1. Patients refusing to eat are not an emergency. That is not to say that they do not need treatment or transfer to a hospital, but it does make a difference with the on scene dynamics. The full continuum of force will be used starting at asking the patient nicely in this instance and moving to more forceful interactions as needed. The presence of a psychiatric illness does not mean that a patient is still not a person. There is no rush and there is no reason to skip to the end and use restraints. We do not mind using restraints when needed. We do mind using restraints when not needed though.

2. If a patient is "violent" then we need to be told that when we get report. A random CNA telling us after we've approached the patient is not the proper way to go.

2.A. That apprehensive look that the ambulance crew has is because of the other patient that is really large and yelling. Not the docile patient you want us to transport.

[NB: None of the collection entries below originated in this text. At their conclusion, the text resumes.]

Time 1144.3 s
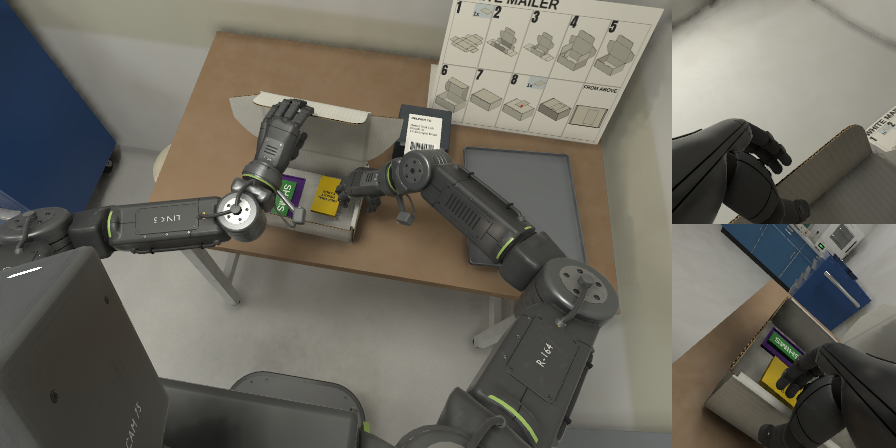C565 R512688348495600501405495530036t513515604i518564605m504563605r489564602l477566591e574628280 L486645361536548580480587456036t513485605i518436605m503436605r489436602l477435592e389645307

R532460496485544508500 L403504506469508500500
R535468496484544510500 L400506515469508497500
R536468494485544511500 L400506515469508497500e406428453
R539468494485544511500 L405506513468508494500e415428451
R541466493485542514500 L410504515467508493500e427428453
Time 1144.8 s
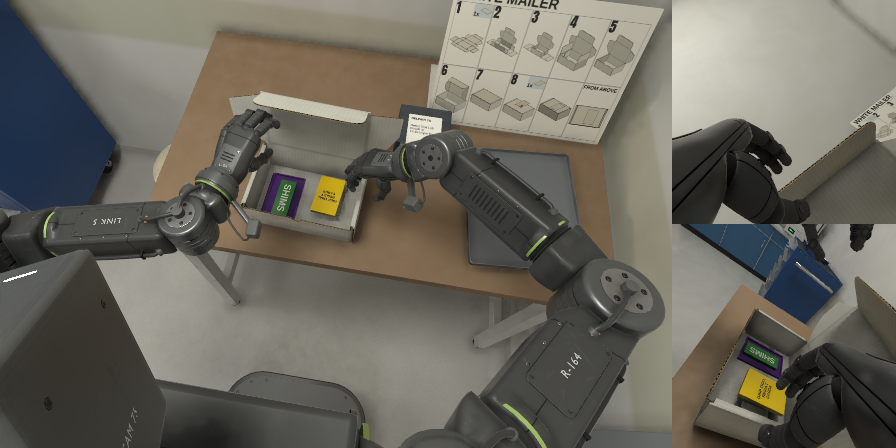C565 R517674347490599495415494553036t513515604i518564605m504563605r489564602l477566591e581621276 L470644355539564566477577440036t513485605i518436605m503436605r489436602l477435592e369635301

3. If you are a CNA that just advised a crew that their patient is "violent," the proper action is not to immediately walk away. Little details like that need to have more communicated.

4. If you are the CNA in 3 and return to see the patient still not on the gurney, the proper response is NOT to man handle the patient onto the gurney without even saying another word to the ambulance crew. Patient take downs should be coordinated.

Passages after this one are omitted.